A standard singly-linked list doesn't allow you to move backwards given a linked list cell. However, you could use a doubly-linked list, where each cell stores a next and a previous pointer. That would let you navigate the list forwards and backwards.
However, for the particular problem you're trying to solve, I don't think this is necessary. One major difference between algorithms on arrays and on linked lists is that when working with linked lists, you can rearrange the cells in the list to reorder the elements in the list. Consequently, the algorithm you've detailed above - which works by changing the contents of the array - might not actually be the most elegant algorithm on linked lists.

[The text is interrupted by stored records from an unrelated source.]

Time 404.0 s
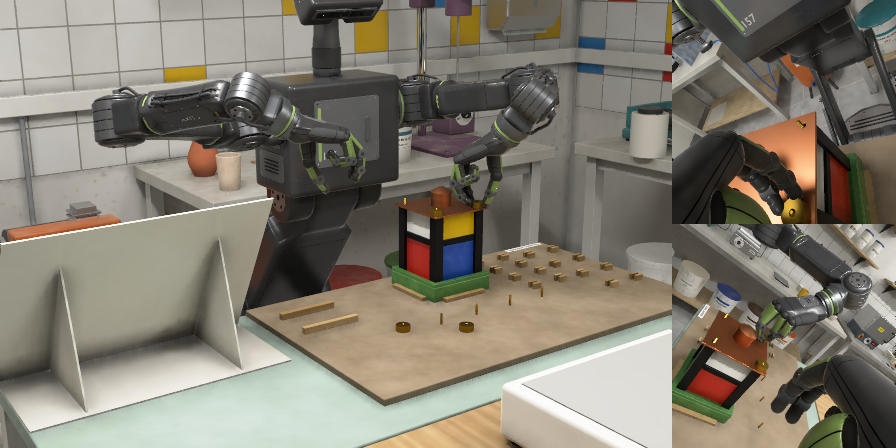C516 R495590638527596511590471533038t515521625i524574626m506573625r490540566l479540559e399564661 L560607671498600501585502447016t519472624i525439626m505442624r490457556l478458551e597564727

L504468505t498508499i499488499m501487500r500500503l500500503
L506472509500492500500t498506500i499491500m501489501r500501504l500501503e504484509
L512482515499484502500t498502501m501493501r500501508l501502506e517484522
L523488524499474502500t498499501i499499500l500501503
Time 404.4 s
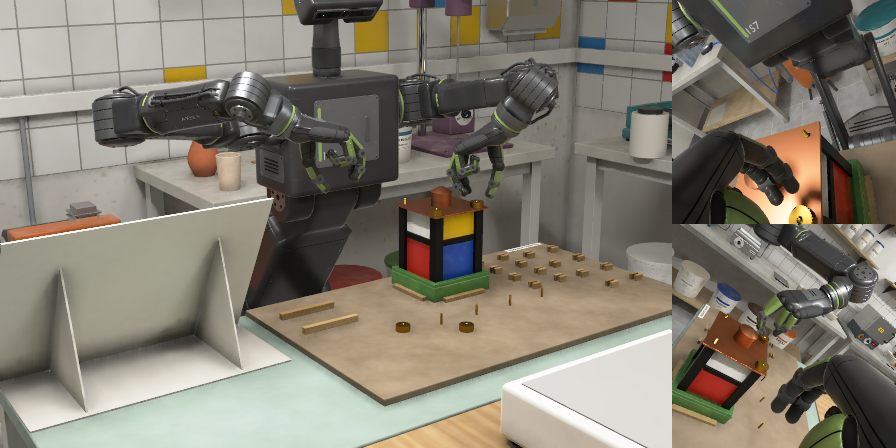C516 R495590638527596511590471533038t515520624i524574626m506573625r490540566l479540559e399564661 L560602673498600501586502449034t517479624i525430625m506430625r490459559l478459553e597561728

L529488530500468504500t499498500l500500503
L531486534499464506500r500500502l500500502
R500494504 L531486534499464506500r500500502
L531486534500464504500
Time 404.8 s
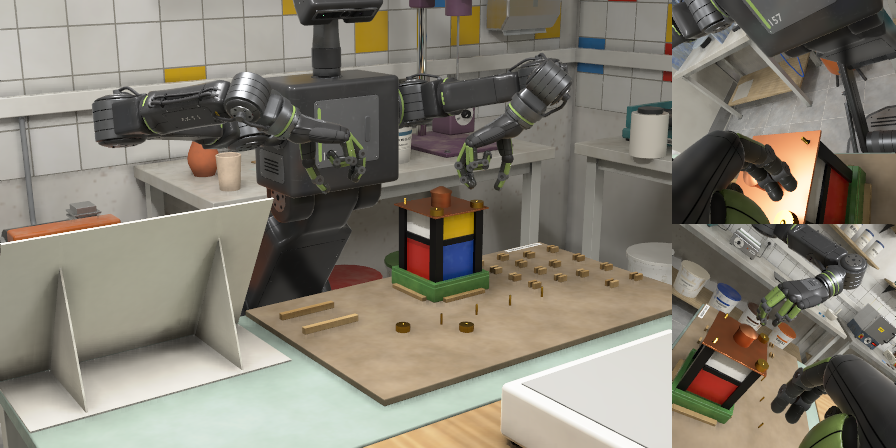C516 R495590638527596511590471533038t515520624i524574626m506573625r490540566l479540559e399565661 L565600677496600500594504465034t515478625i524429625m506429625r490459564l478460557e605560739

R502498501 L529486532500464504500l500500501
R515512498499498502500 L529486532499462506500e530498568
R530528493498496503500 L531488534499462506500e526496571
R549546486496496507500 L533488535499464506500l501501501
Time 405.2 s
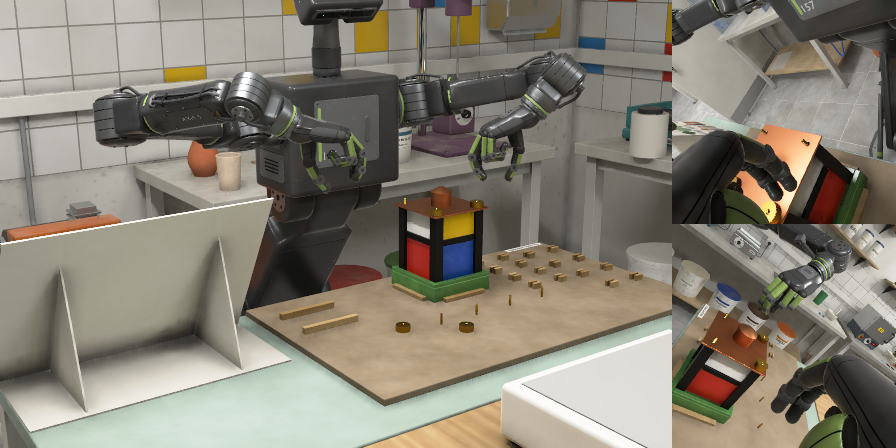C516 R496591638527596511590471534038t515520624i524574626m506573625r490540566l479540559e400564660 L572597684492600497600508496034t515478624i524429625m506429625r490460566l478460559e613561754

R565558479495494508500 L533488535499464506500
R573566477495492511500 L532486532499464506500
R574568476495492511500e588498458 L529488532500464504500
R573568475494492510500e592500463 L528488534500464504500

If you are indeed working with linked lists, one possible way to solve this problem would be the following:
Create lists holding all values that are 0, 1, or 2.
Remove all cells from the linked list and distribute them into the list of elements that are equal to 0, 1, or 2.

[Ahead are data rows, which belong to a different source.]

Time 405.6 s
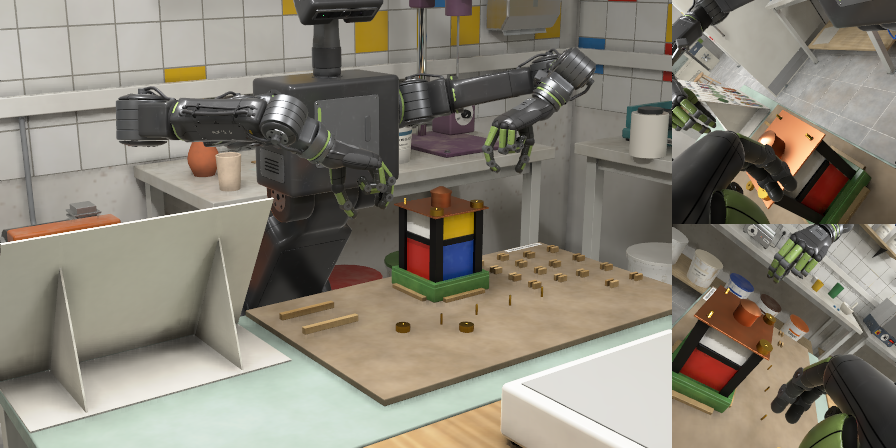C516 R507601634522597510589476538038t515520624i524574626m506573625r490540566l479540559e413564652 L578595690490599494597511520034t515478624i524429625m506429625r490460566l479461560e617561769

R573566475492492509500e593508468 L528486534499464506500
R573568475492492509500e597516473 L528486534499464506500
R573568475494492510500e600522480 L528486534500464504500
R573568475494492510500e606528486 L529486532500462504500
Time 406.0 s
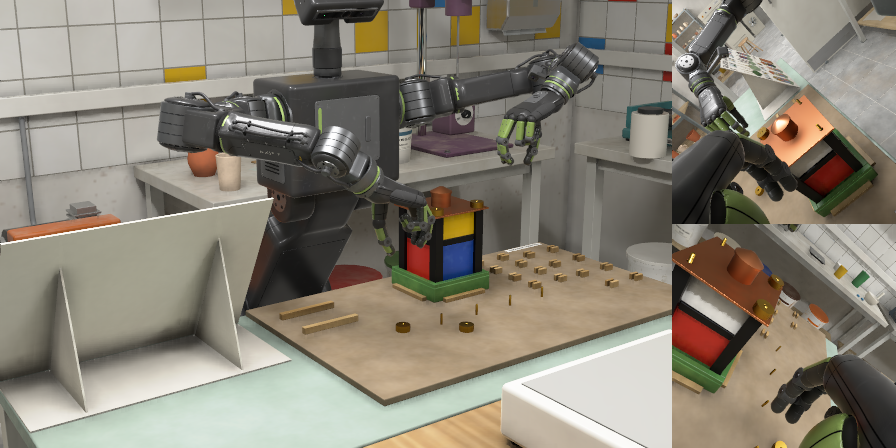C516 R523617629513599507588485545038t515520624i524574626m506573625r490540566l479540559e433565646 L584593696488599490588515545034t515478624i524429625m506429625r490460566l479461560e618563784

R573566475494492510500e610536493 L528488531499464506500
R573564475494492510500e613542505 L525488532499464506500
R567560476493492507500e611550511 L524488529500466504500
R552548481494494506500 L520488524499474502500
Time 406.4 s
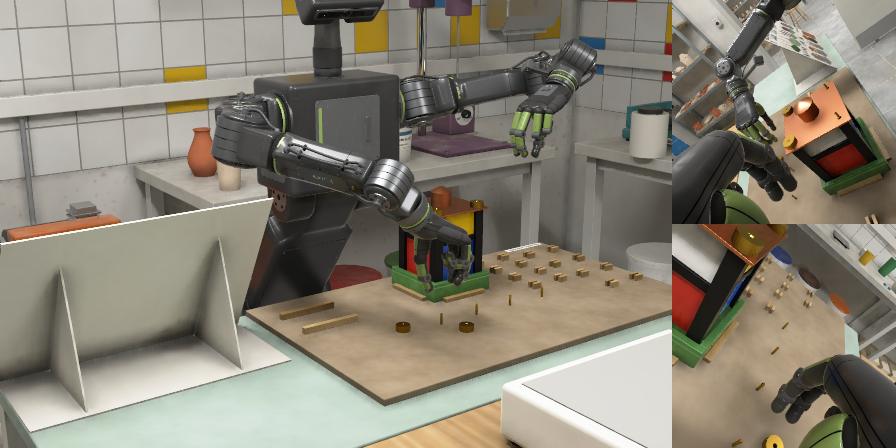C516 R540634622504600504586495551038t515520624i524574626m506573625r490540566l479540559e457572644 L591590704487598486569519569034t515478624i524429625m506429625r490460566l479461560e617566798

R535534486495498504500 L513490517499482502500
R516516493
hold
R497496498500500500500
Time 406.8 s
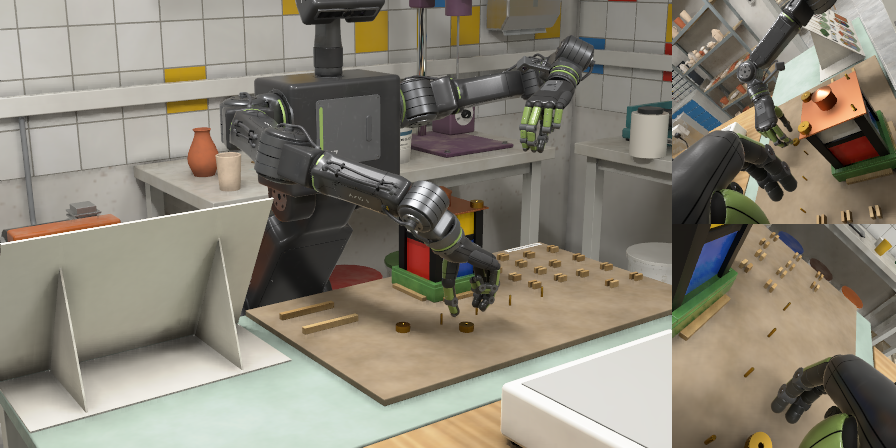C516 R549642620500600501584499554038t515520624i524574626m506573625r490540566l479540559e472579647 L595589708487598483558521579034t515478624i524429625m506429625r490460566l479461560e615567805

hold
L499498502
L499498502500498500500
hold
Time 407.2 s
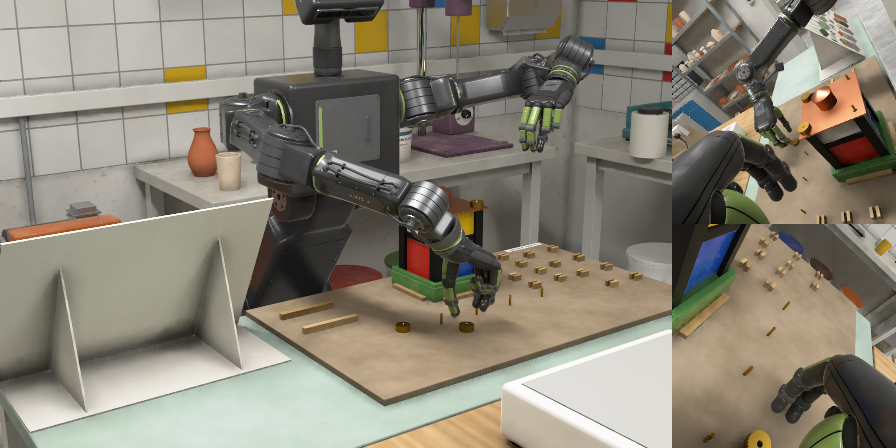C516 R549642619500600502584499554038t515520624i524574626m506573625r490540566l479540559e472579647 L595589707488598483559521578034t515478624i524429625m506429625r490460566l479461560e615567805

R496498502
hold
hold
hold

Concatenate these three lists together.
This does no memory allocation and purely works by rearranging the linked list cells. It still runs in time Θ(n), which is another plus. Additionally, you can do this without ever having to walk backwards (i.e. this works on a singly-linked list).
I'll leave the complete implementation to you, but as an example, here's simple C++ code to distribute the linked list cells into the zero, one, and two lists:
struct Cell {
int value;
Cell* next;
}
/* Pointers to the heads of the three lists. */
Cell* lists[3] = { NULL, NULL, NULL };
/* Distribute the cells across the lists. */
while (list != NULL) {
/* Cache a pointer to the next cell in the list, since we will be
* rewiring this linked list.
*/
Cell* next = list->next;
/* Prepend this cell to the list it belongs to. */
list->next = lists[list->value];
lists[list->value] = list;
/* Advance to the next cell in the list. */
list = next;
}
Hope this helps!

As others have said, there is no way to "back up" in a linked list without reverse links. Though it's not exactly an answer to your question, the sort can be easily accomplished with three queues implementing a bucket sort with three buckets.

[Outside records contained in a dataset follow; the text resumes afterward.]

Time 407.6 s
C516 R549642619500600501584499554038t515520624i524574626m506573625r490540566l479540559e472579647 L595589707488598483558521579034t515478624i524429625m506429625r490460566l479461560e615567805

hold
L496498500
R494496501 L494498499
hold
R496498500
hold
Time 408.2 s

The advantage of queues (vice pushing on stacks) is that the sort is stable. That is, if there are data in the list nodes (other than the 0,1,2-valued keys), these will remain in the same order for each key.
This is only one of many cases where the canonical algorithm for arrays is not the best for lists.
There is a very slick, simple way to implement the queues: circularly linked lists where the first node, say p, is the tail of the queue and consequently p->next is is the head. With this, the code is concise.
#include <stdio.h>
#include <stdlib.h>
typedef struct node_s {
struct node_s *next;
int val;
int data;
} NODE;
// Add node to tail of queue q and return the new queue.
NODE *enqueue(NODE *q, NODE *node)
{
if (q) {
node->next = q->next;
q->next = node;
}
else node->next = node;
return node;
}
// Concatenate qa and qb and return the result.
NODE *cat(NODE *qa, NODE *qb)
{
NODE *head = qa->next;
qa->next = qb->next;
qb->next = head;
return qb;
}
// Sort a list where all values are 0, 1, or 2.
NODE *sort012(NODE *list)
{
NODE *next = NULL, *q[3] = { NULL, NULL, NULL};
for (NODE *p = list; p; p = next) {
next = p->next;
q[p->val] = enqueue(q[p->val], p);
}
NODE *result = cat(q[0], cat(q[1], q[2]));
// Now transform the circular queue to a simple linked list.
NODE *head = result->next;
result->next = NULL;
return head;
}
int main(void)
{
NODE *list = NULL;
int N = 100;
// Build a list of nodes for testing
for (int i = 0; i < N; ++i) {
NODE *p = malloc(sizeof(NODE));
p->val = rand() % 3;
p->data = N - i; // List ends up with data 1,2,3,..,N
p->next = list;
list = p;
}
list = sort012(list);
for (NODE *p = list; p; p = p->next)
printf("key val=%d, data=%d\n", p->val, p->data);
return 0;
}
This is now a complete simple test and it runs just fine.
This is untested. (I will try to test it if I get time.) But it ought to be at least very close to a solution.

Using a doubly linked list. If you have already implemented a linked list object and the related link list node object, and are able to traverse it in the forward direction it isn't a whole bunch more work to traverse in the reverse direction.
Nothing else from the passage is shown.